Amaranth Based Bhajia
Amaranth Based Cakes
Red Amaranth Plant


Amaranth Based Bread


Problem Statement

Amaranth grain is a nutrient dense cereal that also has nutraceutical properties. Amaranth grains are rich in proteins (with the much needed amino acids lysine, methionine, and cycteine), Vitamines and minerals especially calcium, iron, magnesium, and folate. It is also a good source of potassium, phosphorus, and vitamins A, C, and E.  Some of the health benefits associated with consumption of amaranth grain products including improving weight gain among individuals formerly wasted by HIV/AIDS, improved appetite, improved blood lipid profile, and general improvement in health among individuals with cardiovascular diseases as amaranth grains are a cholesterol-lowering food, with both tocotrienols and phytosterols, two natural compounds known to help the body eliminate bad cholesterol. These health boosting properties are mostly attributed to the high nutrient content and health boosting compounds such as squalene and tocotrienols.   With this, amaranth can reduce or combat common diseases such as diabetes, hypertension, liver disease, hemorrhage, TB, HIV/AIDS, wound healing, kwashiorkor, marasmus, skin disease among others. Amaranth seeds and biomass are rich in soluble and insoluble diet fibers important in prevention of coronary heart diseases of the colon. The compounds in amaranth can enhance human growth and development, improve general health, and strengthen immune responses to combat diseases. In situations where dietary choices are limited or when immune systems are compromised, amaranth consumption may make the difference between normal health and life-threatening diseases. Also, amaranth grain is free of gluten, which is important for people with gluten allergies.
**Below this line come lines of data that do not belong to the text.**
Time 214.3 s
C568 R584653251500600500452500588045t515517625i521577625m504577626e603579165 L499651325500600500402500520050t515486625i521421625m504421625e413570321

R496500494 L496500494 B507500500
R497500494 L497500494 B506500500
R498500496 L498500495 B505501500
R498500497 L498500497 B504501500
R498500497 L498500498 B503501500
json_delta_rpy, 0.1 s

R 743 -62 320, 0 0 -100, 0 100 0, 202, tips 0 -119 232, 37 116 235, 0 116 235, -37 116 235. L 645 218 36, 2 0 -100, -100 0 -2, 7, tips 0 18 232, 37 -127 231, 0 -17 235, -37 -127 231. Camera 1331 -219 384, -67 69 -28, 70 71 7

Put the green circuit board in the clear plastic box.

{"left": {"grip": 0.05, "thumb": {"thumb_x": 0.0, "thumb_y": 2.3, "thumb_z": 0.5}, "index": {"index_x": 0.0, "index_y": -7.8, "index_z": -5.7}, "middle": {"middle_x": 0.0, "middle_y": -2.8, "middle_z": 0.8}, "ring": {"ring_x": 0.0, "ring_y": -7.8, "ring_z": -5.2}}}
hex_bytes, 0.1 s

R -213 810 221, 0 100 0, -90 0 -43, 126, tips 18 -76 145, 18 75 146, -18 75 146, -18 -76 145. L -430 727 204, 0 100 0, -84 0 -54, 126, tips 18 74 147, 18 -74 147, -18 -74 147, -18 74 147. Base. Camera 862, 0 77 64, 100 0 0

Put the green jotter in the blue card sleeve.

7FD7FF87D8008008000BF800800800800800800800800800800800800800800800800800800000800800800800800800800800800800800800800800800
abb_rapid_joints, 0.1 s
Despite its health boosting attributes, amaranth grain flour is grainer and has a peculiar strong aroma which makes it less desirable in most food production lines.  Under this project, efforts were concentrated on creating flour blends that would mask these undesirable attributes in order to develop nutrient-dense functional products with acceptable organoleptic properties.   Composite flours were generated from mixing amaranth flour with commonly used flours such as wheat, millet, and cassava.   This project was designed to enhance production of flours and products from amaranth grain in order to improve utilization of amaranth grain in Uganda.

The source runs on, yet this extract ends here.